Film Review by Dean Duncan Jun 2, 2015

He’s blind! And that ending is kind of exactly copped from Truffaut’s take on Fahrenheit 451. Originality isn’t everything, so that’s not necessarily a problem. But a bigger uncertainty, and a fundamental strategical misstep sort of sink this. With regard to that uncertainty one should be fair. Who really understands religion, or spirituality, or God? Well, not these guys, anyway. Struggle, or uncertainty, or “Lord I believe—help thou my unbelief” are all completely valid. But I don’t think The Book of Eli is spiritually serious, sincere, or searching at all. I think it’s real intent is contained in the second, strategical and misstepping thing to which I referred above.

This movie sure is gleeful in the way it pursues and perpetrates mayhem! Look at that graphic novel silhouette/ tableaux. Look at him, annihilating everybody! Look at the filmmakers make those two actors from the Harry Potter series be cannibals and curse a lot! Our hero may recite from the Bible (and quite beautifully, at that) and treat women respectfully, but in the end, for all of the handsome if over-emphatic design, The Book of Eli is mostly just so much fast and furious.

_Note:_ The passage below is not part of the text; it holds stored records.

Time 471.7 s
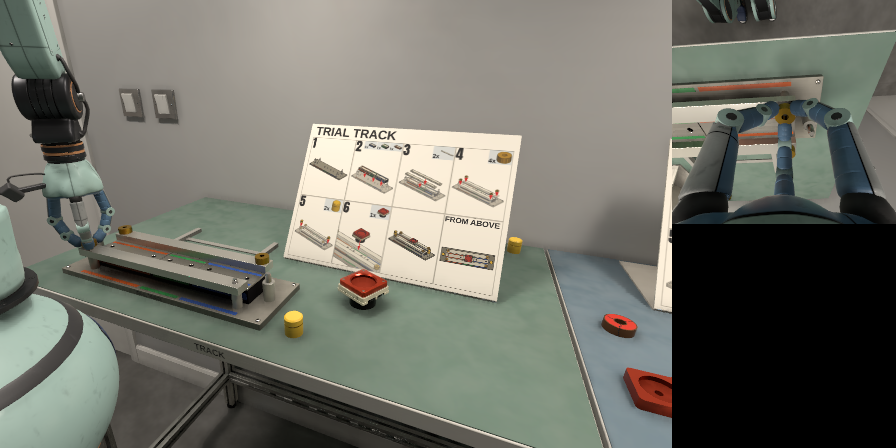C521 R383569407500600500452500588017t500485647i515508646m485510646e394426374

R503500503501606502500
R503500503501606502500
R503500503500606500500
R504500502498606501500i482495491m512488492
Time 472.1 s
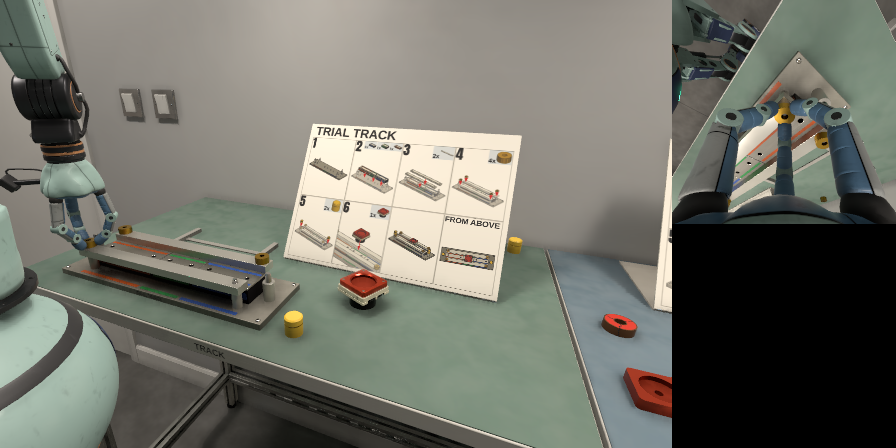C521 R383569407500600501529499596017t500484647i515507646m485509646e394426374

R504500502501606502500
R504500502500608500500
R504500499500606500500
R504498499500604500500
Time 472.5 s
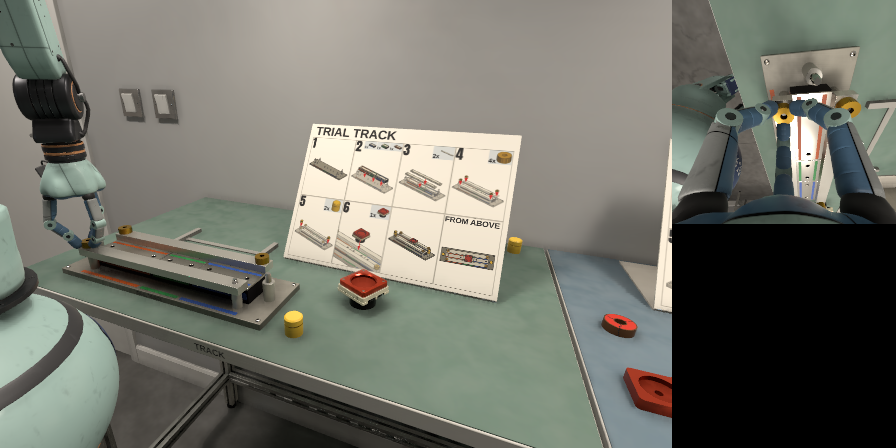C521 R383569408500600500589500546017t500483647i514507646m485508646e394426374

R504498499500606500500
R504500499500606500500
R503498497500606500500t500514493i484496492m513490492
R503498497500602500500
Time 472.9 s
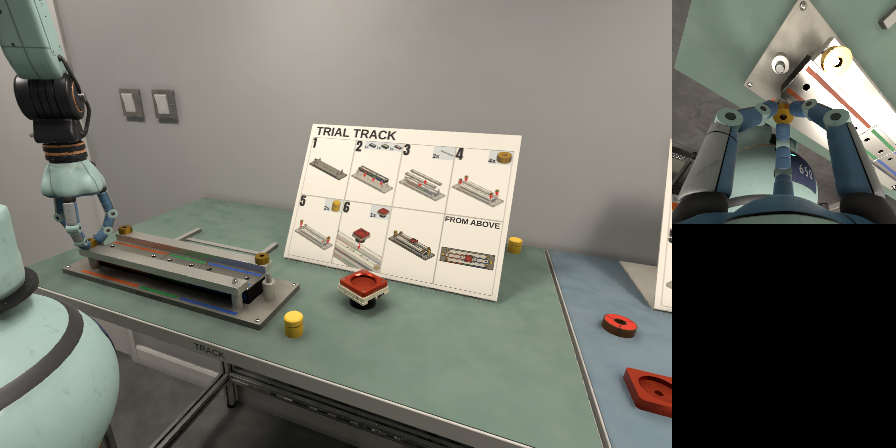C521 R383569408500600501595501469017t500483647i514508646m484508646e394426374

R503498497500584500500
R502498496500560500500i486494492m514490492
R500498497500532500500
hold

Furthermore, having Malcolm McDowell play civilization’s saviour seems something of a miscalculation, don’t you think? Are these people oblivious to the intertextual implications—think of McDowell’s most celebrated credits—or are they just really cynical? This is like when they cast Gene Lockhart to play the benevolent angel in Carousel. Serious, even fatal implausibility!